Song Fu explained, “He fits, but he does not particularly like it. Just kills time.”

The deskmate caught the familiarity in her words. She kept watching the court and casually followed up. “So what does he like?”

The whistle blew just then, drowning her question. The deskmate did not bother repeating it. She looked down and idly picked at the grass on the court.

Song Fu waved at Ci Ye.

Ci Ye, who had been talking expressionlessly to someone, came right over and squatted down. His lips and phoenix eyes curved. “Did you see that dunk I did?”

“Both eyes saw it. Very impressive.”

Song Fu was generous with praise and handed him her water. “I haven’t drunk from it.”

Ci Ye thought the last bit unnecessary and pursed his lips. “I don’t care.”

Her deskmate stopped picking grass, eyes widening in disbelief.

If she remembered right, someone once accidentally took Ci Ye’s water cup and drank from it. He threw the cup away. Another time, someone wore his uniform jacket by mistake, and he bought a new one right away… looking extremely annoyed. Now he said he did not care?

The deskmate had thought their engagement was just a cold business merger, but now it did not seem so.

What did Ci Ye like?

The answer seemed to be Song Fu.

Song Fu herself was talking to the System.

[Nothing particularly off, but everything feels wrong.]

[The issue is not you. It’s Ci Ye’s reaction. He should be annoyed and exasperated with you, not…] like a puppy that had run itself out, rushing over eagerly at a beckon.

The System hesitated, feeling complicated for the first time.

Song Fu sensed trouble, as if foreseeing the sad end of task failure. ‘Is my relationship with Ci Ye too good?’

The System sorted through the remaining plot. [As long as the main couple’s feelings heat up smoothly, it should not affect your divorce plot. Let’s see if the male lead’s grades improve next… maybe?]

Mid-game break ended. Song Fu’s lap now held Ci Ye’s jacket.

The classmates on the opposing team all looked ashen-faced.

Because Song Fu was watching?

Today’s intensity was extra high. Ci Ye’s flashy trick shots were plentiful. Toying with them was effortless, no different from teasing a dog.

The boys in their class who secretly liked Song Fu numbered more than one hand could count. This game, they went all out to show Ci Ye up, take him down a peg. But they failed to land a hit and exhausted themselves instead.

What a peacock fanning its tail. Everyone grumbled inwardly.

High school schedules were packed tight, with scant entertainment. Even teachers pretended not to gossip, but they did. Their eyes darted between Song Fu and Ci Ye.

One glance, and they spotted the rare sight: Ci Ye actually paying attention in class.

“Please have student number 34 answer my question.” The chemistry teacher tapped the desk, calling up an obviously distracted student.

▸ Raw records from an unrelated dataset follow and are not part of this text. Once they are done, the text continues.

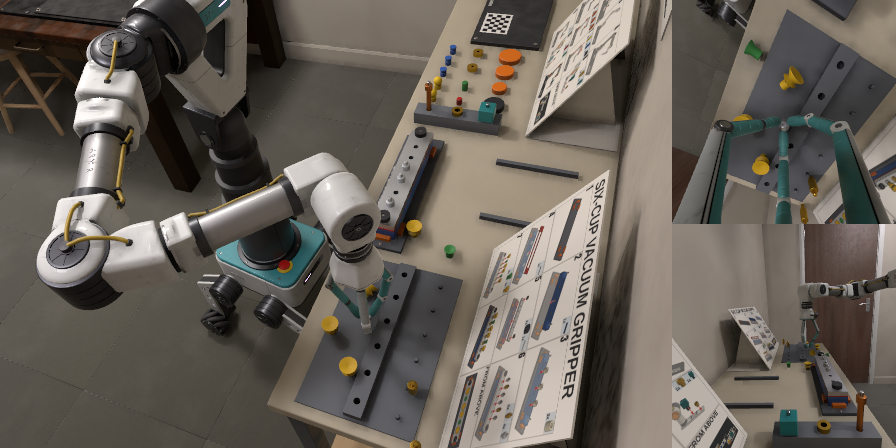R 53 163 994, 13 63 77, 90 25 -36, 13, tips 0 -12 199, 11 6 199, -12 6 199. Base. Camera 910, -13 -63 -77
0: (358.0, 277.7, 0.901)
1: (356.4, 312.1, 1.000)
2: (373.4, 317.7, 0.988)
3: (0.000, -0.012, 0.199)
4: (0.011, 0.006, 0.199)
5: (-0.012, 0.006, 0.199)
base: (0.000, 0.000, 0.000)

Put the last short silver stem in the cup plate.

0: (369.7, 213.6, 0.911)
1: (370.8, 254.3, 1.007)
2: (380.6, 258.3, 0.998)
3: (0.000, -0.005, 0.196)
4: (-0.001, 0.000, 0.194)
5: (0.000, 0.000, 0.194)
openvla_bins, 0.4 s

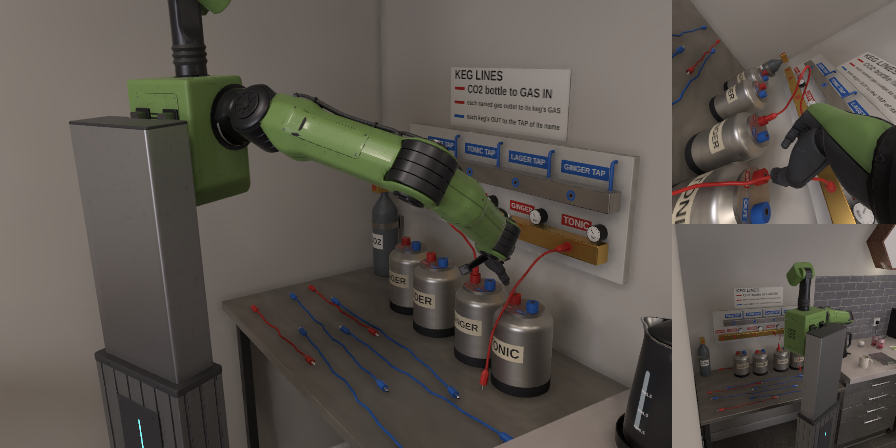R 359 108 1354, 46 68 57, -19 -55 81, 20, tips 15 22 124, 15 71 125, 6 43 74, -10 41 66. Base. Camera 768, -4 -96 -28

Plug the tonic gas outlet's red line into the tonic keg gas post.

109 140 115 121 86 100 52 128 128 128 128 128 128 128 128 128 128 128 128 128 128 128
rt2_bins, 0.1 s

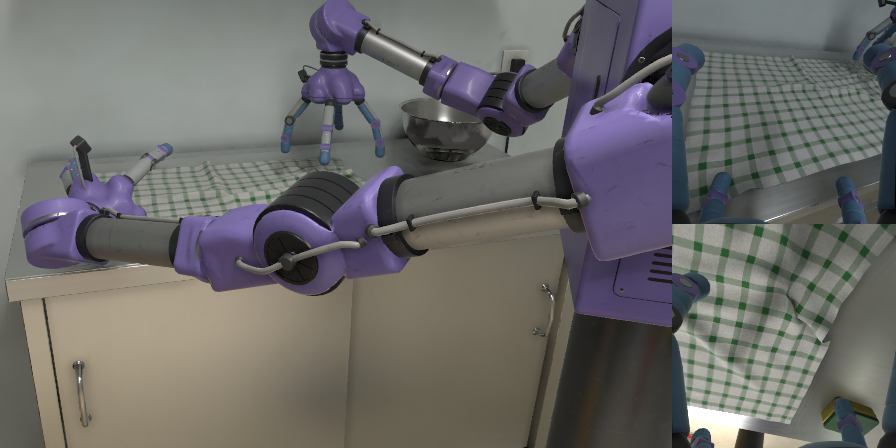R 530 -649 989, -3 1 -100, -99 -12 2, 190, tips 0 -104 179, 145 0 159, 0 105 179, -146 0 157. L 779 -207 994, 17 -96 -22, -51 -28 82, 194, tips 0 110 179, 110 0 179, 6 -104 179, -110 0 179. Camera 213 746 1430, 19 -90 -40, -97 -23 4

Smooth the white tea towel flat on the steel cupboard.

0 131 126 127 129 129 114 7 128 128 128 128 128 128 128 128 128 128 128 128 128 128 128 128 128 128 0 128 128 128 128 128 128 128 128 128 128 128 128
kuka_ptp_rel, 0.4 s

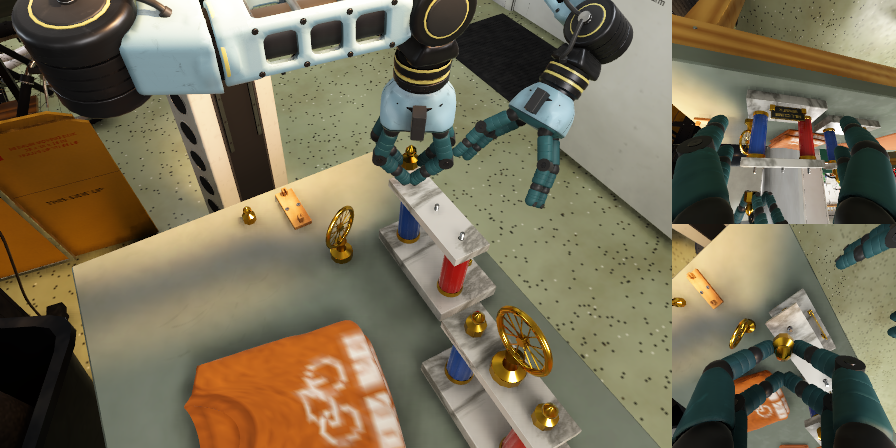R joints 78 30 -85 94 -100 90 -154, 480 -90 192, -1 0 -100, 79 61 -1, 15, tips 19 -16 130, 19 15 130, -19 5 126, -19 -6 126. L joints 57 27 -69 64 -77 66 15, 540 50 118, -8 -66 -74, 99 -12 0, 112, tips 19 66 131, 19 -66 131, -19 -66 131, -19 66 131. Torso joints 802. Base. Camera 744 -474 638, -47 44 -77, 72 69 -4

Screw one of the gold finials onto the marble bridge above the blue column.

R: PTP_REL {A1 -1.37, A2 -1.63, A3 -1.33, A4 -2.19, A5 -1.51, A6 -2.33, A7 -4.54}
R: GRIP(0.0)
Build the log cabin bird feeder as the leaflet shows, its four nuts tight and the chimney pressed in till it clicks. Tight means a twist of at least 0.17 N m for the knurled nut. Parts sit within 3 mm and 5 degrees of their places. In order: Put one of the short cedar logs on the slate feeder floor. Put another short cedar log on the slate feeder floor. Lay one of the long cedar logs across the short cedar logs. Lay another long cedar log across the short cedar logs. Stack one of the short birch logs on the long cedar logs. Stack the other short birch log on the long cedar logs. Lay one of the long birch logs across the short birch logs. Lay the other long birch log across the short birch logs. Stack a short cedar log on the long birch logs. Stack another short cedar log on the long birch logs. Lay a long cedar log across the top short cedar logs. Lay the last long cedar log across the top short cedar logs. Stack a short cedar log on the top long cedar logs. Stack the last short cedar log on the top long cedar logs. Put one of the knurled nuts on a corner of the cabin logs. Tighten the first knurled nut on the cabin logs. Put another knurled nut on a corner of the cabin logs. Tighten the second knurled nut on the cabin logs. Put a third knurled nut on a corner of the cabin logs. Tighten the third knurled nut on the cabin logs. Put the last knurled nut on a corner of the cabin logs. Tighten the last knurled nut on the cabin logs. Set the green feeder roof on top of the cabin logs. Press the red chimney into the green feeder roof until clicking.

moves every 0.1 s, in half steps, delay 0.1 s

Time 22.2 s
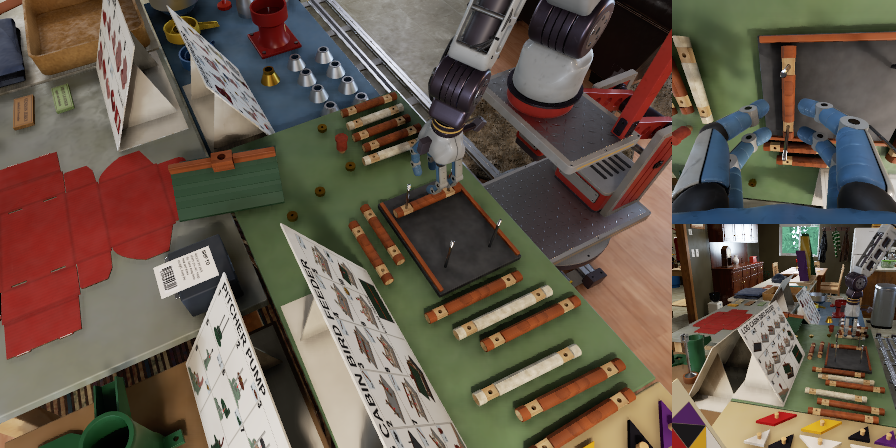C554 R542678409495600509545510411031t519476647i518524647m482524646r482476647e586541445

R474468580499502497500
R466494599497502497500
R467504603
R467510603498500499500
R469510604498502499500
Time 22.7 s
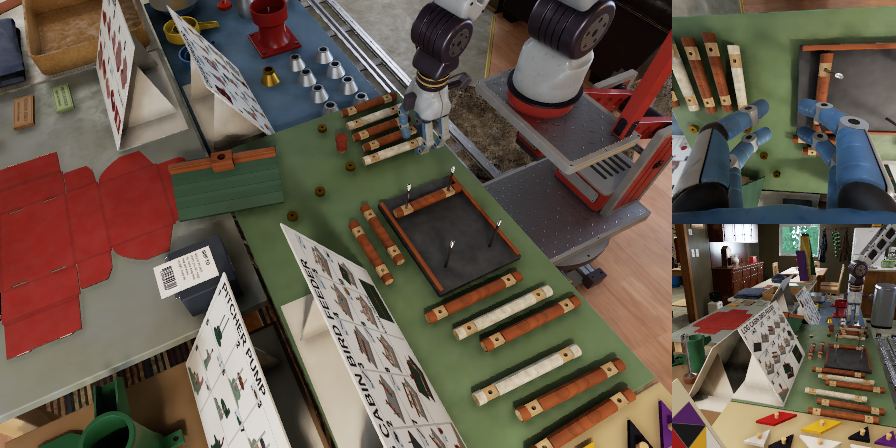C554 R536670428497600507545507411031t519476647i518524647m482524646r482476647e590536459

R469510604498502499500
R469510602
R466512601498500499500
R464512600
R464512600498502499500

The student stood with drooping head, mumbling forever without saying anything coherent.

“You don’t even know where I was in the lesson, do you?” The teacher, disappointed like iron that would not become steel, knocked the desk twice more. “Come on, Ci Ye. Tell him where the teacher left off.”

Ci Ye, head aching from the heavenly text, hesitated at his sudden naming. “Page 143 diagram.”

“Very good. Spot on.” The teacher praised generously. “Ci Ye, sit down.”

Ci Ye sat, unmoved, and continued listening expressionlessly to the heavenly text.

Not great. With such a poor foundation, raising grades just by listening in class was next to impossible.